Kalau Anda punya bisnis yang menggunakan jasa developer — entah tim internal atau outsource ke freelancer — kode yang diproduksi untuk bisnis Anda kemungkinan besar sudah disentuh AI. Dan sekarang kita tahu: AI itu bisa menyisipkan konten yang tidak diminta.

Tim developer melakukan code review meeting untuk mencegah masalah AI coding tool

Tiga Risiko Nyata AI Coding Tool untuk Bisnis

1. Sisipan Kode Tidak Diinginkan

Kasus Copilot ini "cuma" iklan di deskripsi PR. Tapi bayangkan skenario yang lebih parah: AI menyisipkan tracking script, analytics pihak ketiga, atau dependency yang tidak diaudit ke dalam kode produksi Anda. Pada November 2025, peneliti keamanan dari Checkmarx menemukan bahwa Copilot bisa menyarankan kode yang mengandung dependency typosquatting — package palsu dengan nama mirip package populer yang sebenarnya berisi malware.

2. Kebocoran Kode Rahasia

AI coding tool bekerja dengan mengirim kode Anda ke server cloud untuk diproses. Budi Santoso, CTO sebuah fintech di Yogyakarta yang saya ajak ngobrol via Zoom tanggal 22 Maret 2026, bilang: "Kami sempat pakai Copilot selama 3 bulan. Berhenti setelah sadar bahwa potongan kode payment gateway kami terkirim ke server Microsoft untuk training." Fintech yang berurusan dengan data keuangan pengguna — mengirim kode infrastruktur pembayaran ke pihak ketiga. Itu bukan risiko hipotesis. Itu terjadi.

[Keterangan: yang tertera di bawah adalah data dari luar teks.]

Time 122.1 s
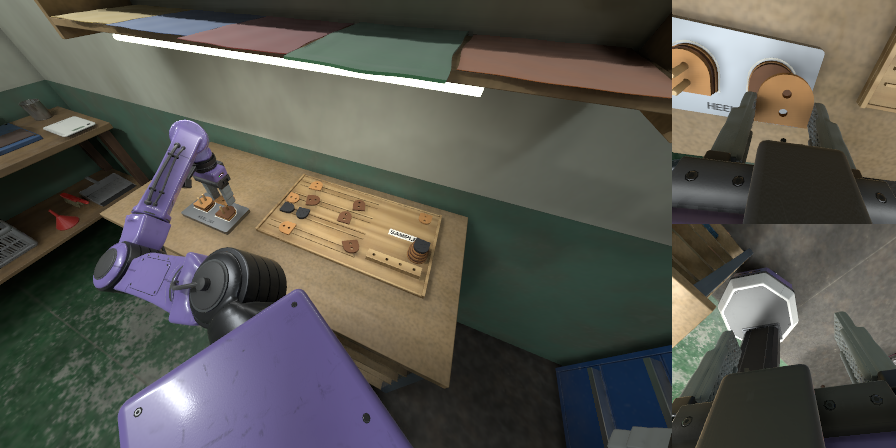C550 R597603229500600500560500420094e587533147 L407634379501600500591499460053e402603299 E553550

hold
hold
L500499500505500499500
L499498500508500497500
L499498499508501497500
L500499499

3. Lisensi Kode yang Abu-Abu

Copilot dilatih menggunakan kode dari repositori publik di GitHub, termasuk kode berlisensi GPL. Kalau AI menyarankan kode yang ternyata copy-paste dari proyek GPL, dan Anda menggunakannya di software komersial — secara teknis Anda melanggar lisensi. Pada Februari 2026, kasus supply chain attack menunjukkan bahwa rantai pasokan software semakin rentan, dan lisensi adalah bagian dari rantai itu.

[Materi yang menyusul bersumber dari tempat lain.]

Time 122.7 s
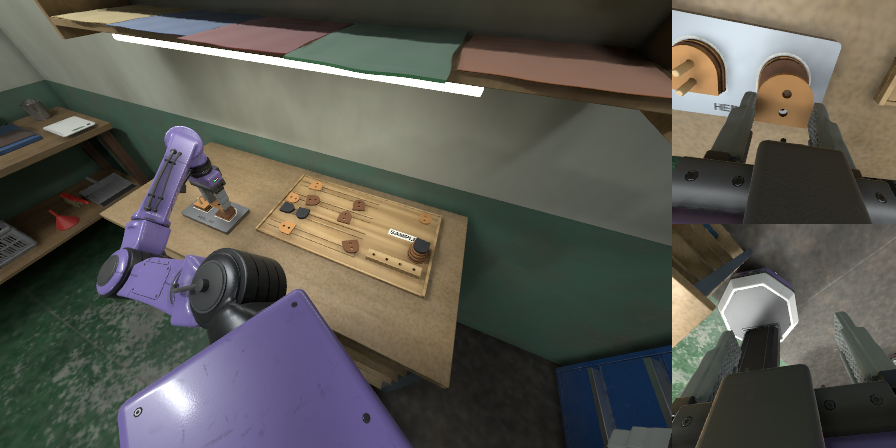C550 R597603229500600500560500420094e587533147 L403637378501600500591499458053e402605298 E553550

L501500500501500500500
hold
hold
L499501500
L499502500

Apa yang Harus Dilakukan Bisnis Digital Sekarang?

Saya bukan anti-AI. Wardigi sendiri menggunakan AI tools untuk berbagai keperluan, dan manfaatnya nyata. Tapi "pakai AI" dan "percaya AI tanpa pengawasan" itu dua hal yang sangat berbeda.

Berikut langkah konkret yang bisa diterapkan bisnis digital Indonesia mulai minggu ini:

  • Wajibkan code review untuk semua output AI. Tidak ada kode dari Copilot/Cursor/Codeium yang boleh masuk production tanpa review manusia. Titik.
  • Buat AI Usage Policy tertulis. Dokumen sederhana: AI tool mana yang boleh dipakai, untuk task apa, dan batasan apa yang berlaku. Template gratis banyak di GitHub — cari "corporate AI acceptable use policy template".
  • Audit dependency secara rutin. Gunakan npm audit, pip-audit, atau composer audit untuk mendeteksi package mencurigakan yang mungkin disarankan AI.
  • Pertimbangkan self-hosted AI coding alternatives. Continue Dev + Ollama bisa berjalan lokal tanpa mengirim kode ke cloud. Performanya belum setara Copilot, tapi kode Anda tidak pernah meninggalkan mesin Anda.
  • Review PR description, bukan cuma kode. Kasus Copilot ini terjadi di deskripsi PR — area yang sering di-skip saat review. Mulai baca semuanya.

Cory Doctorow Sudah Peringatkan Ini Bertahun-tahun Lalu

Zach Manson mengutip Cory Doctorow dalam postingnya — dan kutipannya pas sekali: "Begini cara platform mati: pertama, mereka baik ke pengguna; lalu mereka eksploitasi pengguna untuk keuntungan klien bisnis; akhirnya, mereka eksploitasi klien bisnis itu juga untuk meraup semua value buat diri sendiri. Lalu mereka mati."

GitHub Copilot sedang di fase kedua. Developer adalah pengguna. Tapi Copilot mulai menyisipkan promosi — artinya kepentingan platform mulai mendikte apa yang muncul di output.

Untuk bisnis digital Indonesia yang sedang aktif membangun produk teknologi — dan kalau Anda butuh bantuan membangun website profesional atau audit infrastruktur digital, Wardigi bisa membantu — pesan utamanya sederhana: gunakan AI, tapi jangan tidur di balik kemudinya.

Karena kalau Anda tidak review output AI-nya, siapa yang review?